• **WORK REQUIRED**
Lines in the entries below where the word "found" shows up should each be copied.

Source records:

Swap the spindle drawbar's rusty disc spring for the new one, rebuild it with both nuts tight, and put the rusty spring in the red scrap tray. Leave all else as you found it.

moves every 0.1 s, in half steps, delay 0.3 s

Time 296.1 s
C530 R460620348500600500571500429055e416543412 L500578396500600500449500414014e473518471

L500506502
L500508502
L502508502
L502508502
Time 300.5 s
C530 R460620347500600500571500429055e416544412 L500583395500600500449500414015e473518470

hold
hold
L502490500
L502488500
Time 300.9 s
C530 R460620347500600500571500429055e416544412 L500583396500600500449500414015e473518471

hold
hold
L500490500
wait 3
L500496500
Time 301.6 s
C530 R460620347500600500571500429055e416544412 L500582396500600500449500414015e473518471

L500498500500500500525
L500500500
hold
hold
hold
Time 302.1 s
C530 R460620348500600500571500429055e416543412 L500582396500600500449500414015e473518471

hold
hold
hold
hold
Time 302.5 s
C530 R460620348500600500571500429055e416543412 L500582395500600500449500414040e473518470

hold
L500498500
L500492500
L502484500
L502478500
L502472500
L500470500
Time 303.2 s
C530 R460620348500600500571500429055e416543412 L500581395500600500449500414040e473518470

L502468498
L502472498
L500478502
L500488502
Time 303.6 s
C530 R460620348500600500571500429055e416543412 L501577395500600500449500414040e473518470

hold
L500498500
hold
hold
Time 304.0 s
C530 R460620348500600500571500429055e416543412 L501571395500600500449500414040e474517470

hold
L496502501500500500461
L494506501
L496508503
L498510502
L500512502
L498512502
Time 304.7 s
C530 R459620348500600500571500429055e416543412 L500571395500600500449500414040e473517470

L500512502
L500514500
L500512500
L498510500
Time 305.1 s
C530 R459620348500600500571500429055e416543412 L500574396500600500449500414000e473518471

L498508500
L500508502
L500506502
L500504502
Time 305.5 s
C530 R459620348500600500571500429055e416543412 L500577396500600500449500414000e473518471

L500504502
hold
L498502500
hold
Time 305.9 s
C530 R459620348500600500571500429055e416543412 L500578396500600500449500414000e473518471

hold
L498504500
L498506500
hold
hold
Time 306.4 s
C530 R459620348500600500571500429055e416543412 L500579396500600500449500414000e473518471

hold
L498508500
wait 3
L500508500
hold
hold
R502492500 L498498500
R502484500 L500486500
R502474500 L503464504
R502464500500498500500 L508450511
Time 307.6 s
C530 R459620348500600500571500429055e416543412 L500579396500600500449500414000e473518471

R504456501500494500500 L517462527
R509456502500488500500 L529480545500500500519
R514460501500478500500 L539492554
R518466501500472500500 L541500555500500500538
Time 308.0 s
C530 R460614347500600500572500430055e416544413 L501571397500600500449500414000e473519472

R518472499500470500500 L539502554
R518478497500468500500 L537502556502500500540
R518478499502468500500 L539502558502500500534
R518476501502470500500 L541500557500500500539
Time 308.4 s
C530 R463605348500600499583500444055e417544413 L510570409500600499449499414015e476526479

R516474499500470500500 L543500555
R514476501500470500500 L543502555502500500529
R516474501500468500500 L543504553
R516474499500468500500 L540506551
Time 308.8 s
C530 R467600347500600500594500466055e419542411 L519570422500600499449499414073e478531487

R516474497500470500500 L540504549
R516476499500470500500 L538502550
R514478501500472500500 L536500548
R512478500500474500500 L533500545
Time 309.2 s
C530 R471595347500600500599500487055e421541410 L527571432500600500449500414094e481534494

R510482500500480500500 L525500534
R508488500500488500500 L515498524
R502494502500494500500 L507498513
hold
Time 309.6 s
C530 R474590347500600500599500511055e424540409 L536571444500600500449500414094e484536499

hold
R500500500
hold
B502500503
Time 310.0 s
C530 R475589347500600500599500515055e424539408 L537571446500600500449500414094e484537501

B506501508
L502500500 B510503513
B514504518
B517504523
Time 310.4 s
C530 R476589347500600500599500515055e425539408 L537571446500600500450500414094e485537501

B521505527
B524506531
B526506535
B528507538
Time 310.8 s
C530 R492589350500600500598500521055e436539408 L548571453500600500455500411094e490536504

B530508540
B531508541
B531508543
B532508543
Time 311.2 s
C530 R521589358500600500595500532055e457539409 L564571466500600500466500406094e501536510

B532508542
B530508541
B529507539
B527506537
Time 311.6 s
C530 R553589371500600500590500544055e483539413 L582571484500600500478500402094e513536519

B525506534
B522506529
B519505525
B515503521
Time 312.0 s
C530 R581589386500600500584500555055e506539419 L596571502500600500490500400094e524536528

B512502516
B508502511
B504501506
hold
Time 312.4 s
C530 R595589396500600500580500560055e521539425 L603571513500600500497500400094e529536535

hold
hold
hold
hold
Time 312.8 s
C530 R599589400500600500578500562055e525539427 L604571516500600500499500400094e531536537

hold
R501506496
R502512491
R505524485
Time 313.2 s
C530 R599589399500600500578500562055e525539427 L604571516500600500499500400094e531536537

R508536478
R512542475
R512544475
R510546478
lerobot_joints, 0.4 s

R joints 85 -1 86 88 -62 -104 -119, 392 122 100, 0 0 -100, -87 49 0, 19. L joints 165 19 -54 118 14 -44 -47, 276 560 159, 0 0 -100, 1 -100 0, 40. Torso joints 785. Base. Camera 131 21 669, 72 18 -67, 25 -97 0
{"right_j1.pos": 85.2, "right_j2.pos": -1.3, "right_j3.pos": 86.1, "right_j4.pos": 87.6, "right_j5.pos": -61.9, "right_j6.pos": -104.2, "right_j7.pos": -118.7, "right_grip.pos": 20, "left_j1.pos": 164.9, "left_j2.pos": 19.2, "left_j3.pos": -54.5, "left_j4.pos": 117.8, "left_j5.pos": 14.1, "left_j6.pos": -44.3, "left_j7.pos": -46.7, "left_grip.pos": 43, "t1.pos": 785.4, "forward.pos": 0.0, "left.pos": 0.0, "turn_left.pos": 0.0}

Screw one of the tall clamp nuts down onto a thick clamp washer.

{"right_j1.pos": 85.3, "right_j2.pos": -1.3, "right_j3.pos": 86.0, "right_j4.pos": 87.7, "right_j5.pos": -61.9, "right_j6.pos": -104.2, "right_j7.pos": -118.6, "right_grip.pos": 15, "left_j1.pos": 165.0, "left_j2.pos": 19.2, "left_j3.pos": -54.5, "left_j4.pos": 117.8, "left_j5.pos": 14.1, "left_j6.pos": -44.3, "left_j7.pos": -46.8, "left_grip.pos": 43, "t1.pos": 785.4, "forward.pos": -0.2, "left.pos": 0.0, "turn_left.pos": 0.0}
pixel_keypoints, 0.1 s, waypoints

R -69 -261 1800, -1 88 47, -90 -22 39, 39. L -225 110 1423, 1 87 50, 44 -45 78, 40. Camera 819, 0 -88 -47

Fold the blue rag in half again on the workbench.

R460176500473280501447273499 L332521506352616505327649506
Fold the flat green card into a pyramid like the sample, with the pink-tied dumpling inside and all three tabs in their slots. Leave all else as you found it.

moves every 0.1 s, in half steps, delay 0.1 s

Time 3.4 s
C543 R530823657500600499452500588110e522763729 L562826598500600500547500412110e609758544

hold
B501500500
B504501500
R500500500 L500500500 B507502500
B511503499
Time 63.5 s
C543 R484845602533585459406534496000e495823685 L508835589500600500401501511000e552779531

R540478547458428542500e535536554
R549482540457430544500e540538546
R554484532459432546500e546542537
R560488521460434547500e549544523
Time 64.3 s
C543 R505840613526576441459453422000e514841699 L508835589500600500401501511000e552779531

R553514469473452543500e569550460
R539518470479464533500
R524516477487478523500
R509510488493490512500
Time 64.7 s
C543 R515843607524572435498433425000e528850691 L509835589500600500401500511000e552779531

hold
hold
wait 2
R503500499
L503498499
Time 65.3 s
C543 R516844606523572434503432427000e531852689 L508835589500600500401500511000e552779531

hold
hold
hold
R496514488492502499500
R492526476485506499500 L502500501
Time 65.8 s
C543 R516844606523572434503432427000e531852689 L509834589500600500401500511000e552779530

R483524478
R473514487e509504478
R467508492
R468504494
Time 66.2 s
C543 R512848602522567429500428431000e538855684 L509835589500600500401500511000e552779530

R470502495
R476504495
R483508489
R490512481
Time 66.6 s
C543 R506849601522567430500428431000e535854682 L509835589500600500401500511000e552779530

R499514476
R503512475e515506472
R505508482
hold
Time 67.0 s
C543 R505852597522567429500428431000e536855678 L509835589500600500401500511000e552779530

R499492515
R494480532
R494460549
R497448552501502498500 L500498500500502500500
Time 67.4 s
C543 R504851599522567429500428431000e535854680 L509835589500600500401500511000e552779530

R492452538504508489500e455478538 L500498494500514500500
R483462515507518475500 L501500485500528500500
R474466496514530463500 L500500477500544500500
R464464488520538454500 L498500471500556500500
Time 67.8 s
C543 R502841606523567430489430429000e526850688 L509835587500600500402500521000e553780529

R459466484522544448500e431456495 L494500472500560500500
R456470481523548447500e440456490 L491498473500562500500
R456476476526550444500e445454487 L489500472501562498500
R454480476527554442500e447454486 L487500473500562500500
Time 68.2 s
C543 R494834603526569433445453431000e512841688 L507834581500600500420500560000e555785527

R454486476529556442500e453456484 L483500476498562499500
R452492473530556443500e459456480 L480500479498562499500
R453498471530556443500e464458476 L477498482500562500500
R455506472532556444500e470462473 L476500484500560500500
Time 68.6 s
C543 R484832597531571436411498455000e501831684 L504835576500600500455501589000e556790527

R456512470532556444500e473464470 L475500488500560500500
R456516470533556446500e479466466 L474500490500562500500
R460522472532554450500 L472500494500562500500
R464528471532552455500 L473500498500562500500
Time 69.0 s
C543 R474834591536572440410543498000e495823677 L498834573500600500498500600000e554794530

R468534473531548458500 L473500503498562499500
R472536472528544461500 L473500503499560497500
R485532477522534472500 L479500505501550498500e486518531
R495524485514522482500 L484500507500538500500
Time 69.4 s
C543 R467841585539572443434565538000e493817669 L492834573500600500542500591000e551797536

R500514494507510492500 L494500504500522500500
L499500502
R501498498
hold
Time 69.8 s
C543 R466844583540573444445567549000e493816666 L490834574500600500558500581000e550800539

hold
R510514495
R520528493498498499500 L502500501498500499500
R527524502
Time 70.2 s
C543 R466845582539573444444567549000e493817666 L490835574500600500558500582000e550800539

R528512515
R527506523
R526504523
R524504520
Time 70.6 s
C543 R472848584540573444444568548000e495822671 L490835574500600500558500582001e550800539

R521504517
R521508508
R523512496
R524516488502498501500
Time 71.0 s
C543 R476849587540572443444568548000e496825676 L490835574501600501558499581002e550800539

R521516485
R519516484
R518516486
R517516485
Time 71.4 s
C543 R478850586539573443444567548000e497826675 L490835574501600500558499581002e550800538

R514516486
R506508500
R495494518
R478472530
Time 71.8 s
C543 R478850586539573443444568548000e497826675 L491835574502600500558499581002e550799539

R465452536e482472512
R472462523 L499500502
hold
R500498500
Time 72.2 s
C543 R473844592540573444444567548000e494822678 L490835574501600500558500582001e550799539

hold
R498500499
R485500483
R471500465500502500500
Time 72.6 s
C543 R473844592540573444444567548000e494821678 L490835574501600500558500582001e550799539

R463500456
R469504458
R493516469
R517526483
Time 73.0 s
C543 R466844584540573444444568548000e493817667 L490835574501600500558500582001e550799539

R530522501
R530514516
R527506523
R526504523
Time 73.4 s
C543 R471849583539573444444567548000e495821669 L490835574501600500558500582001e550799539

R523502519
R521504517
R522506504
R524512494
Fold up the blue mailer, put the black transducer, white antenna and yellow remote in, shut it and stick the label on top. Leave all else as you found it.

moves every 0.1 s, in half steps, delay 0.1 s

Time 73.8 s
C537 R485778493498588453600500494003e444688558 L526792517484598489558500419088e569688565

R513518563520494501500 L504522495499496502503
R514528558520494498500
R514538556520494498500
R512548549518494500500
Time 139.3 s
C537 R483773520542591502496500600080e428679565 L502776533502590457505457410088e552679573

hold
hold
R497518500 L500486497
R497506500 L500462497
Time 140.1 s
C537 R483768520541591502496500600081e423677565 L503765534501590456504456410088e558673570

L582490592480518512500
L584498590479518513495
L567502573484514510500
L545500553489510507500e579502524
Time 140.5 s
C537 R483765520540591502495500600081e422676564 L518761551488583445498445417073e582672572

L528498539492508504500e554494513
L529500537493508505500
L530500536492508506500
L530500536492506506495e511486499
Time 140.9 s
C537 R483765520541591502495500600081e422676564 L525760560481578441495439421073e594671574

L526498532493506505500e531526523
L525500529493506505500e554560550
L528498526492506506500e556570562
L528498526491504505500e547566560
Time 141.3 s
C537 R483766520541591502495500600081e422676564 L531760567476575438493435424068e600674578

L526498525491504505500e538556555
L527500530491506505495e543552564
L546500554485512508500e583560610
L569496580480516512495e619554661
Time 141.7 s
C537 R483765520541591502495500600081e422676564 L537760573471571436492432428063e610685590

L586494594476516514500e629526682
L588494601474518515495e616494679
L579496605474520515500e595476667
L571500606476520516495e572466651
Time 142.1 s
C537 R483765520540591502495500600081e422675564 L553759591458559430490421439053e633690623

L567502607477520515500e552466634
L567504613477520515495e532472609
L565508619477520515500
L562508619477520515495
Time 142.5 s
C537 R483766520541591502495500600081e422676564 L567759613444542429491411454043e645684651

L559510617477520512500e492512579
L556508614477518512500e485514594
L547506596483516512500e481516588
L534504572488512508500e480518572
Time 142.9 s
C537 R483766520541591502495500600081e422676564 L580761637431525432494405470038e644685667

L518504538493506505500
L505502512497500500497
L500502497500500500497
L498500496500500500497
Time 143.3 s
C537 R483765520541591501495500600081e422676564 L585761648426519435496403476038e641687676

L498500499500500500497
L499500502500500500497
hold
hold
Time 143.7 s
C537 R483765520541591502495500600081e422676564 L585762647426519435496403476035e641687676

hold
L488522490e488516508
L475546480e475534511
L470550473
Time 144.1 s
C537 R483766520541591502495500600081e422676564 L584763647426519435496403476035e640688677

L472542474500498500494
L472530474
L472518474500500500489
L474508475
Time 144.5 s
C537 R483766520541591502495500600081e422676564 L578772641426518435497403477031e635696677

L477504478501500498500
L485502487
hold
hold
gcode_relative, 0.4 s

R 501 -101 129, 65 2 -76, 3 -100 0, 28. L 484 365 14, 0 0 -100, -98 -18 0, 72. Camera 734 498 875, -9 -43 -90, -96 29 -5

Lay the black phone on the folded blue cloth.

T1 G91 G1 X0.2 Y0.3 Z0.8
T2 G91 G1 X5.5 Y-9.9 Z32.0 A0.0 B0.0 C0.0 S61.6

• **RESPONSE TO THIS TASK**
Swap the spindle drawbar's rusty disc spring for the new one, rebuild it with both nuts tight, and put the rusty spring in the red scrap tray. Leave all else as you found it.
Fold the flat green card into a pyramid like the sample, with the pink-tied dumpling inside and all three tabs in their slots. Leave all else as you found it.
Fold up the blue mailer, put the black transducer, white antenna and yellow remote in, shut it and stick the label on top. Leave all else as you found it.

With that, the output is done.